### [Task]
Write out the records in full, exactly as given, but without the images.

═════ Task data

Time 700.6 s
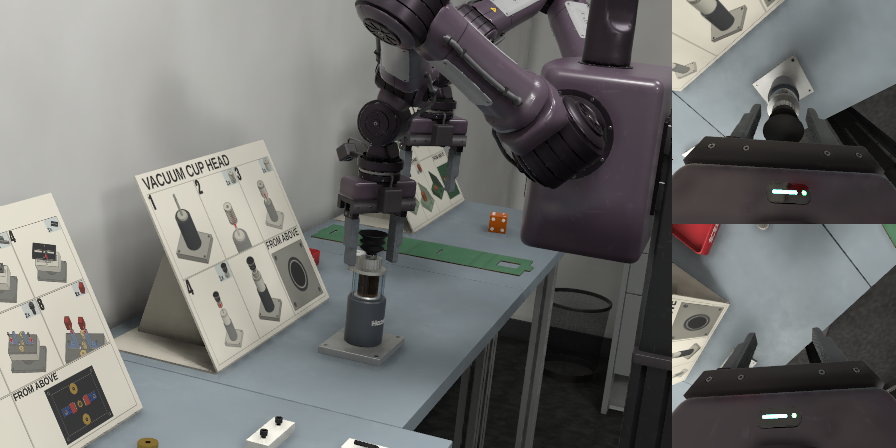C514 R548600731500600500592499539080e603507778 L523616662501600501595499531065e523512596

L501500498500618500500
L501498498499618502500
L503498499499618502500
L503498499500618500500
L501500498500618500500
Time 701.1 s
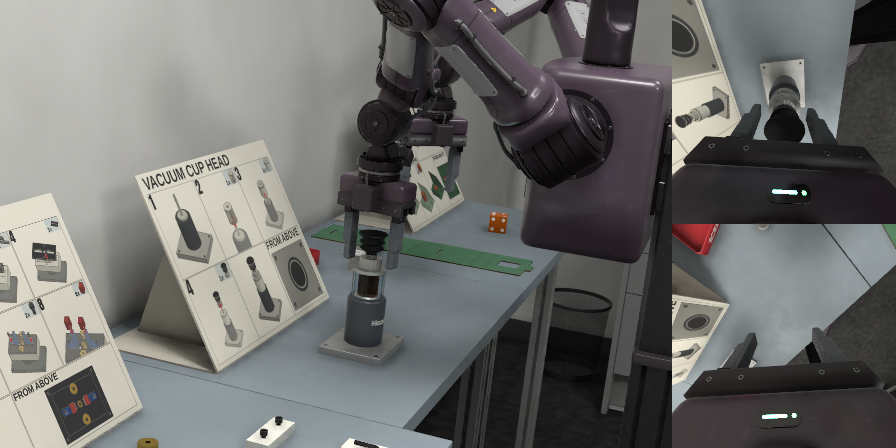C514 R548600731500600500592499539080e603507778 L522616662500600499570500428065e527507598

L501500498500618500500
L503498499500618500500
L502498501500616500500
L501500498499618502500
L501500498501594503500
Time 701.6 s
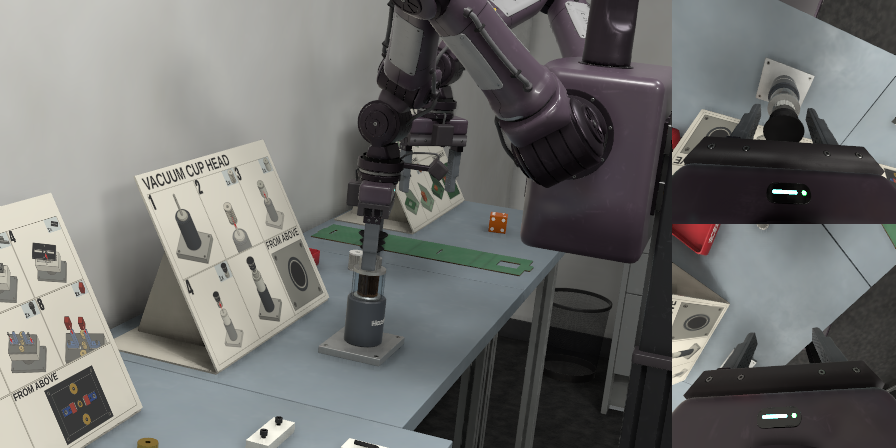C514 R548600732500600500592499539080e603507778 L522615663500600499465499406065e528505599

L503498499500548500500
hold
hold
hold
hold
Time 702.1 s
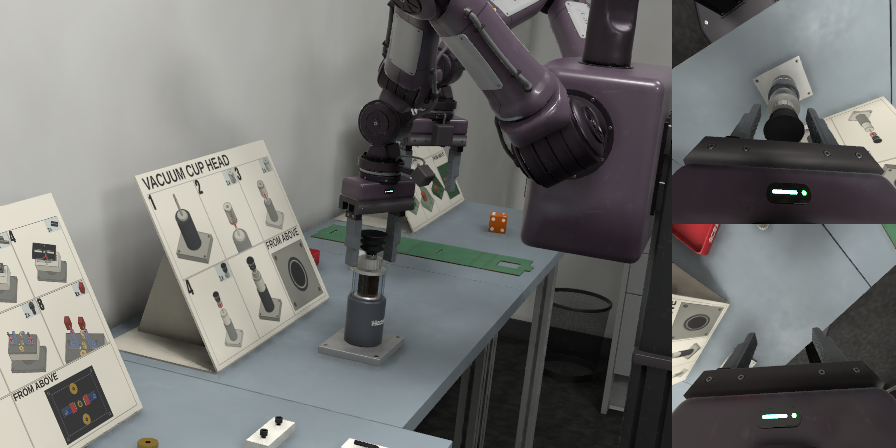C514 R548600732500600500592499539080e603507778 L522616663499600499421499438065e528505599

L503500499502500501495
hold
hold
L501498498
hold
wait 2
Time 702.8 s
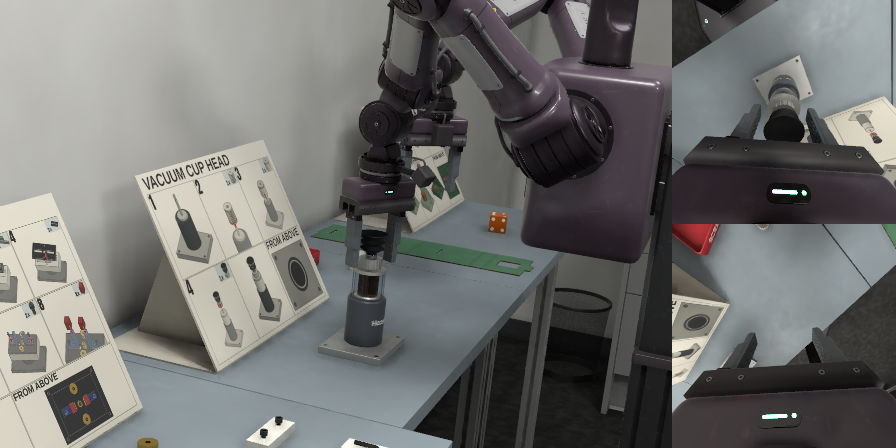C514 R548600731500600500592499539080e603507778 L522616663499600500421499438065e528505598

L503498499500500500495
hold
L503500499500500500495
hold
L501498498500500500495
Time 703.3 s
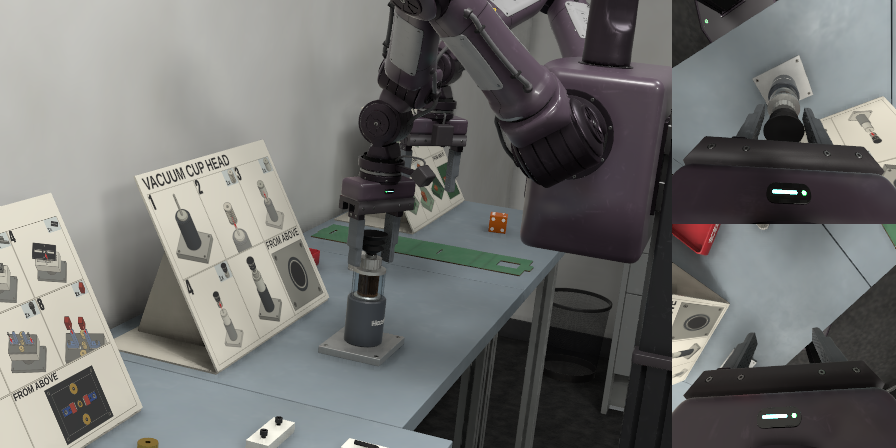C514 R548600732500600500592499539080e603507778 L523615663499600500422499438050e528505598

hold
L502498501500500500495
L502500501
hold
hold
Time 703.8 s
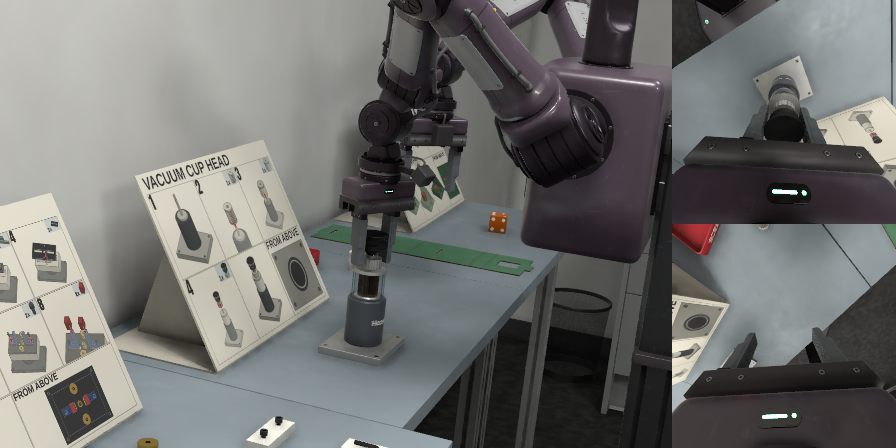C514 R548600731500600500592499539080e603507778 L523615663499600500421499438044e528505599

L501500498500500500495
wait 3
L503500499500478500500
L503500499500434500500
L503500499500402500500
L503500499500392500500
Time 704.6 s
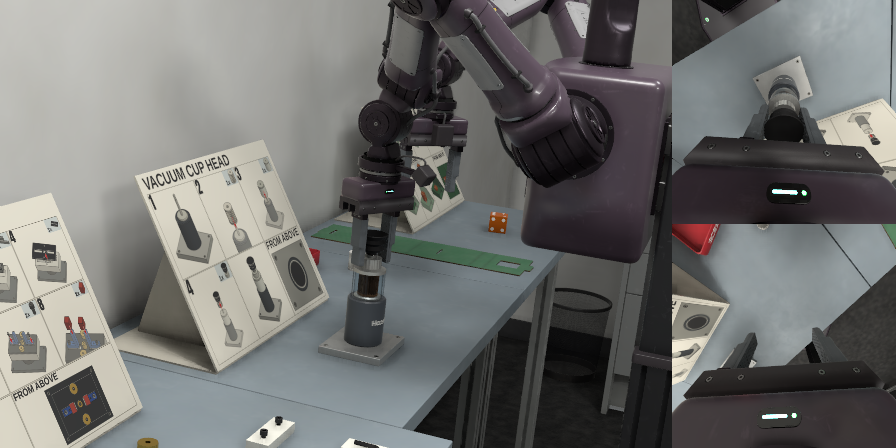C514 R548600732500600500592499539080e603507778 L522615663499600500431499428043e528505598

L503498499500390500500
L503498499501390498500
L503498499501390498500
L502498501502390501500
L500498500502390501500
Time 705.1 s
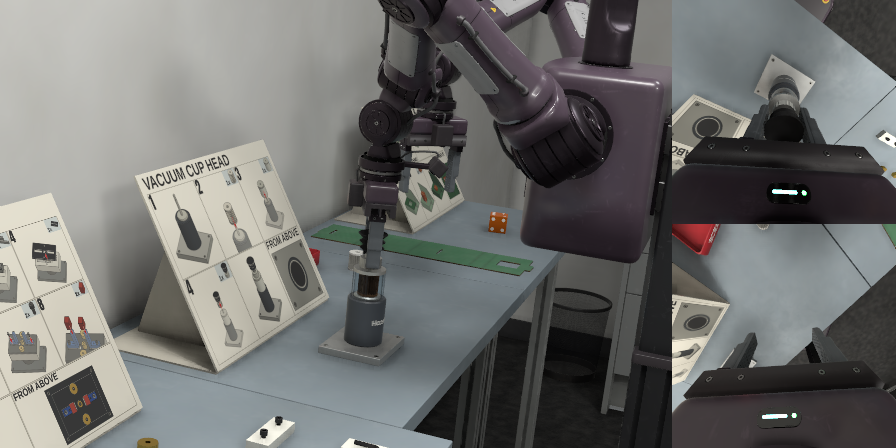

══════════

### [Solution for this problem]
Time 700.6 s
C514 R548600731500600500592499539080e603507778 L523616662501600501595499531065e523512596

L501500498500618500500
L501498498499618502500
L503498499499618502500
L503498499500618500500
L501500498500618500500
Time 701.1 s
C514 R548600731500600500592499539080e603507778 L522616662500600499570500428065e527507598

L501500498500618500500
L503498499500618500500
L502498501500616500500
L501500498499618502500
L501500498501594503500
Time 701.6 s
C514 R548600732500600500592499539080e603507778 L522615663500600499465499406065e528505599

L503498499500548500500
hold
hold
hold
hold
Time 702.1 s
C514 R548600732500600500592499539080e603507778 L522616663499600499421499438065e528505599

L503500499502500501495
hold
hold
L501498498
hold
wait 2
Time 702.8 s
C514 R548600731500600500592499539080e603507778 L522616663499600500421499438065e528505598

L503498499500500500495
hold
L503500499500500500495
hold
L501498498500500500495
Time 703.3 s
C514 R548600732500600500592499539080e603507778 L523615663499600500422499438050e528505598

hold
L502498501500500500495
L502500501
hold
hold
Time 703.8 s
C514 R548600731500600500592499539080e603507778 L523615663499600500421499438044e528505599

L501500498500500500495
wait 3
L503500499500478500500
L503500499500434500500
L503500499500402500500
L503500499500392500500
Time 704.6 s
C514 R548600732500600500592499539080e603507778 L522615663499600500431499428043e528505598

L503498499500390500500
L503498499501390498500
L503498499501390498500
L502498501502390501500
L500498500502390501500
Time 705.1 s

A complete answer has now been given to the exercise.